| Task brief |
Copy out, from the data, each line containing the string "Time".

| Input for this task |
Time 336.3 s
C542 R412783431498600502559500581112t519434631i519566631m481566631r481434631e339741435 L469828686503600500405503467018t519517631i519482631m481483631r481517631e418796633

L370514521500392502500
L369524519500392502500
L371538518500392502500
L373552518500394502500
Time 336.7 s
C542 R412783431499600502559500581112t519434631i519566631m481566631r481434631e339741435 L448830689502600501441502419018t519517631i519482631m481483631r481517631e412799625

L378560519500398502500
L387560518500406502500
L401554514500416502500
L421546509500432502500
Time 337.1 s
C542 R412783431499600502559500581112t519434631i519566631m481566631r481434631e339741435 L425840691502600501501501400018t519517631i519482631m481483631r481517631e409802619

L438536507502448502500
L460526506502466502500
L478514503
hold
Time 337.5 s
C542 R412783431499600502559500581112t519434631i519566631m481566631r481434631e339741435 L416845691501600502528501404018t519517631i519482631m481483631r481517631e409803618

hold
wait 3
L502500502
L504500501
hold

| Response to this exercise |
Time 336.3 s
Time 336.7 s
Time 337.1 s
Time 337.5 s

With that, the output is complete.